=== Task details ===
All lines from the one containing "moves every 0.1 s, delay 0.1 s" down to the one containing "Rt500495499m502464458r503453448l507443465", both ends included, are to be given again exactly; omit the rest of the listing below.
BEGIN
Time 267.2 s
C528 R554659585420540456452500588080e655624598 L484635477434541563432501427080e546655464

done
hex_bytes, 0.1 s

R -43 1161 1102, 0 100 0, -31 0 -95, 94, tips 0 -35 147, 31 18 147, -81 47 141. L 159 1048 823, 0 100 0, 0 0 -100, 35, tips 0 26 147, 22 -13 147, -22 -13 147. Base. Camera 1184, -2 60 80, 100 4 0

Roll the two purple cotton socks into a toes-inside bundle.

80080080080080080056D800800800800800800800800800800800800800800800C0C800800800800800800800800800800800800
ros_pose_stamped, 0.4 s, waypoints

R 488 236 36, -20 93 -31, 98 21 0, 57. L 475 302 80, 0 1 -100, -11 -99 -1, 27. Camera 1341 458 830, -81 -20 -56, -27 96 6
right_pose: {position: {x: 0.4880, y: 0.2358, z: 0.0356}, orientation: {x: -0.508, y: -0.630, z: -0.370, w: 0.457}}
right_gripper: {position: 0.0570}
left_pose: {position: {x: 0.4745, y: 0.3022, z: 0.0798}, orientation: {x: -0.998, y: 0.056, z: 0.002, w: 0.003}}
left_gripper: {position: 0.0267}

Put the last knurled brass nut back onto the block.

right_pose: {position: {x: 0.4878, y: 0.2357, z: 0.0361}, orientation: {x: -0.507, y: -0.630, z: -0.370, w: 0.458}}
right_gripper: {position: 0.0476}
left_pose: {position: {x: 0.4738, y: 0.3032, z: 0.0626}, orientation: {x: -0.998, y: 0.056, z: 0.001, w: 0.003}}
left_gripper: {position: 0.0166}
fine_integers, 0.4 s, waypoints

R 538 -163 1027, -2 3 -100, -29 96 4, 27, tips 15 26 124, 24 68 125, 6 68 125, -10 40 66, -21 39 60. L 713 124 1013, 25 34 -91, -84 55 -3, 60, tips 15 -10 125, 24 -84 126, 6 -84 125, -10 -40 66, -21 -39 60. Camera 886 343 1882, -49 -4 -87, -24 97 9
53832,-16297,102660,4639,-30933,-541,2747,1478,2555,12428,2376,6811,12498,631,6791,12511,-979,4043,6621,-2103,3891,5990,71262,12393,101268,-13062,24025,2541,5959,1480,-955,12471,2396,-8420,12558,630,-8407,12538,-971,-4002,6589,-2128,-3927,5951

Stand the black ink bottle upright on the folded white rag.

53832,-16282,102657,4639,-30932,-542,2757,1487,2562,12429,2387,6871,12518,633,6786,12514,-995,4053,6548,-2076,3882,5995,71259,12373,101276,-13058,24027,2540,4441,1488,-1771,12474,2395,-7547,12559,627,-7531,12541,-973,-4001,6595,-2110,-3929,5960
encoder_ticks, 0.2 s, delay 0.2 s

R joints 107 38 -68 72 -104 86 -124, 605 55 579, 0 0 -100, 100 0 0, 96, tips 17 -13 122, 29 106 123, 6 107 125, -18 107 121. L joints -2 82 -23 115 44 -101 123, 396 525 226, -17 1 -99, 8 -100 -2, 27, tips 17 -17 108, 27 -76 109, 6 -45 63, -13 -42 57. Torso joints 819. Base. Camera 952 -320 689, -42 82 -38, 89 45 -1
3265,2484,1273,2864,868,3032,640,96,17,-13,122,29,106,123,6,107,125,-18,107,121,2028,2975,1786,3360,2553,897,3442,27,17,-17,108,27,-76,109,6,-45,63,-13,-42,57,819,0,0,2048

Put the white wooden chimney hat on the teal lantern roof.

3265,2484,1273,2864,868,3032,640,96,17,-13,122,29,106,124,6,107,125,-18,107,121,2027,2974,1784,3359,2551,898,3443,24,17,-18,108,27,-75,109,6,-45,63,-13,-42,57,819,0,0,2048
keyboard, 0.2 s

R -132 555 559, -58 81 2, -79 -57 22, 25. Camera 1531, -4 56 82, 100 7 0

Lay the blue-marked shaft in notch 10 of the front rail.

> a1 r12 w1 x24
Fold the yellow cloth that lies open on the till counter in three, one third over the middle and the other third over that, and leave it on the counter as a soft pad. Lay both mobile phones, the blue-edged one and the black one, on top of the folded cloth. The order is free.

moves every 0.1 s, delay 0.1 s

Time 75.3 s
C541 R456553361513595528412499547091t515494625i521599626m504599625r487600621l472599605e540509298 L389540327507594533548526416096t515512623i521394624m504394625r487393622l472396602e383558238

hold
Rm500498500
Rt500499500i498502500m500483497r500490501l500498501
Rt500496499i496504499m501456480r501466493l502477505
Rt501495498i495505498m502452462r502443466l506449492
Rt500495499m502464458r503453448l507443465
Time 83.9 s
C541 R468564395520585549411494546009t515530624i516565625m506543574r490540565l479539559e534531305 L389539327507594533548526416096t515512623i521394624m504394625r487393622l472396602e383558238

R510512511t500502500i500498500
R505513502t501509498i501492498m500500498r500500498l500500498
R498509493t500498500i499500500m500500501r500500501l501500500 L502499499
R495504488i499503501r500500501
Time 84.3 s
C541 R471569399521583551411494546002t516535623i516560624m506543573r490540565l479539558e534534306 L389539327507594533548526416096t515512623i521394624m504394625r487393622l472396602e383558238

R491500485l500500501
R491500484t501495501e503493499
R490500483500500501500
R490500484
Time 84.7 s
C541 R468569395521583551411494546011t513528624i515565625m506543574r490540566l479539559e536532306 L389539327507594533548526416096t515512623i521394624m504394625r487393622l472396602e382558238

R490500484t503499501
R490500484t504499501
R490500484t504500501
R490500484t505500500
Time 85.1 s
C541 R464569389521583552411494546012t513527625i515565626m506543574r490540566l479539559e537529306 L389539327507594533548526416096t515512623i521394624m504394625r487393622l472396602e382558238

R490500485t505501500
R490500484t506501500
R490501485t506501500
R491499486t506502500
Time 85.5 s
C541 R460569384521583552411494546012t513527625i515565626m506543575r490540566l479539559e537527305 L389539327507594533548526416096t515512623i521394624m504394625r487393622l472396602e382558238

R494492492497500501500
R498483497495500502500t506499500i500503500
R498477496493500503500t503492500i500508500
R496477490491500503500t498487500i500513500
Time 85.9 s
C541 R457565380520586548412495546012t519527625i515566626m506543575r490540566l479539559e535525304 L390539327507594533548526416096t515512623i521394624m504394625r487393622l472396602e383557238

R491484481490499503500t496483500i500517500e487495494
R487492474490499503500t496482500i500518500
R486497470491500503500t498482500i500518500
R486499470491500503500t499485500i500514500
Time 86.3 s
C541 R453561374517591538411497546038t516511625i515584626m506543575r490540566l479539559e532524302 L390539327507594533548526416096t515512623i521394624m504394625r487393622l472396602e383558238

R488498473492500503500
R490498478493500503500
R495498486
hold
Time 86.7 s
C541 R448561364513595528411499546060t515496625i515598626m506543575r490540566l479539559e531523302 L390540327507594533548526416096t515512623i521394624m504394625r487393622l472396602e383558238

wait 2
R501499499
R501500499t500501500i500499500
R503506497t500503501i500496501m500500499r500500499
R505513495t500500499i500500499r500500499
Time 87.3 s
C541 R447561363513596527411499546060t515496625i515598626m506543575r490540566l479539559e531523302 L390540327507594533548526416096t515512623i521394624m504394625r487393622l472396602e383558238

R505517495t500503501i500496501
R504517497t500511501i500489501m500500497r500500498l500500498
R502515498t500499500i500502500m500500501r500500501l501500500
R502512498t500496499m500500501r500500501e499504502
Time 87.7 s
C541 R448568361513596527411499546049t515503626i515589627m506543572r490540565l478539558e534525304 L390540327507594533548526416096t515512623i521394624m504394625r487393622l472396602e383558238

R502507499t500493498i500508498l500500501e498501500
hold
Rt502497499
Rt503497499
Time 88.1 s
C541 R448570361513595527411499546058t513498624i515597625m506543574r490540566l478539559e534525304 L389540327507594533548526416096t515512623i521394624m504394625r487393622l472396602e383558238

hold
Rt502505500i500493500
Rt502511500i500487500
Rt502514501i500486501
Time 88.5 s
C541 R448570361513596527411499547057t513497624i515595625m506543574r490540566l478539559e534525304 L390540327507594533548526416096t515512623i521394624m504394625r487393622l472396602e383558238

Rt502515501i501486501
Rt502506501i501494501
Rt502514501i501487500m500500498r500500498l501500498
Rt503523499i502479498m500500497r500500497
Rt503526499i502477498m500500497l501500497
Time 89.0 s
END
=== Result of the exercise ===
moves every 0.1 s, delay 0.1 s

Time 75.3 s
C541 R456553361513595528412499547091t515494625i521599626m504599625r487600621l472599605e540509298 L389540327507594533548526416096t515512623i521394624m504394625r487393622l472396602e383558238

hold
Rm500498500
Rt500499500i498502500m500483497r500490501l500498501
Rt500496499i496504499m501456480r501466493l502477505
Rt501495498i495505498m502452462r502443466l506449492
Rt500495499m502464458r503453448l507443465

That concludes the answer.